Кажется Платон Семенович икнул и схватился за сердце. Давид грубо впихнул Аню в лифт.

— Понежнее! За насилие — двойной тариф. С ним все будет нормально? — Она выглянула в сужающуюся щель створок лифта.

— Не переживай. Он и не такое видел.

В голосе Давида слышался… смех. Аня удивленно взглянула на него. Он действительно хохотал. В уголках глаз скопились глубокие морщины, которые сделали его лицо практически совершенным.
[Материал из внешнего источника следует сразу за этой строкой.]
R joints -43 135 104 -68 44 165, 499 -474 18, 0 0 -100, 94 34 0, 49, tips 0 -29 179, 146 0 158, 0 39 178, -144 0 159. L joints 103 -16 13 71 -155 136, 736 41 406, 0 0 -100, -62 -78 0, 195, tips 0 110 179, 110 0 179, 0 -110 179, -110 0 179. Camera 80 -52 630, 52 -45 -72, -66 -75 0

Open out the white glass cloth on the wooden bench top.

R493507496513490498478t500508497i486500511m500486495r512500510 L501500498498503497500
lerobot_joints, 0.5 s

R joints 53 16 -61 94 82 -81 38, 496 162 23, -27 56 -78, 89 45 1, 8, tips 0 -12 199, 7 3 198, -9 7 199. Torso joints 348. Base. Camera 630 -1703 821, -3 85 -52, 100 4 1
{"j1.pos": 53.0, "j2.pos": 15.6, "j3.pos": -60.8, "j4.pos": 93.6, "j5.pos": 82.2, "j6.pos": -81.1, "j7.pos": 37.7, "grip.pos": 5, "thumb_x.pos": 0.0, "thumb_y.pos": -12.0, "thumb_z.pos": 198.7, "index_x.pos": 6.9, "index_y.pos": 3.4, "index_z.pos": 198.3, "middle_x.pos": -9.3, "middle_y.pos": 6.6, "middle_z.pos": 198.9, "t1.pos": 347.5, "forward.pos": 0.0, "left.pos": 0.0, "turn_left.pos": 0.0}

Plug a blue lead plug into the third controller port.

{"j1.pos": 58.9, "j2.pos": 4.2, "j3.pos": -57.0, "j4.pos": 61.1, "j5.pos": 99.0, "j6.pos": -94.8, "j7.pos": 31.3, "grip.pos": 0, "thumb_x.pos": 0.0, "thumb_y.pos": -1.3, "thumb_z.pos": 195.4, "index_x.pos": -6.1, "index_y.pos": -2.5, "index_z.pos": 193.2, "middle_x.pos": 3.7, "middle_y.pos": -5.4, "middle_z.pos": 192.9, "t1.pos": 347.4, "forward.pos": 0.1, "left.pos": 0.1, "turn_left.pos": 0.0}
Аня скрестила руки на груди:

— Тебе смешно?

— Нет. — Давид шагнул к ней и провел пальцем по шелковой ленте на ее шее. — Я в бешенстве.

— Разве не так ведут себя шлюхи?

— Не из-за этого.

— Что еще я умудрилась сделать неправильно?

— Мы скрепляем лентами запястья. Но твой способ мне тоже нравится. Сразу начинаю думать о твоем подарке.

Аня старалась не поддаваться нежности его прикосновения и вкрадчивым ноткам в голосе.

— О каком подарке? Я ничего тебе не дарила.

Давид достал из кармана сложенный лист бумаги и медленно развернул. Аню одновременно бросило в жар и холод. Это был ее последний рисунок. Наверное, в тот момент на нее нашло помутнение. Она никогда не думала, что способна нарисовать подобное.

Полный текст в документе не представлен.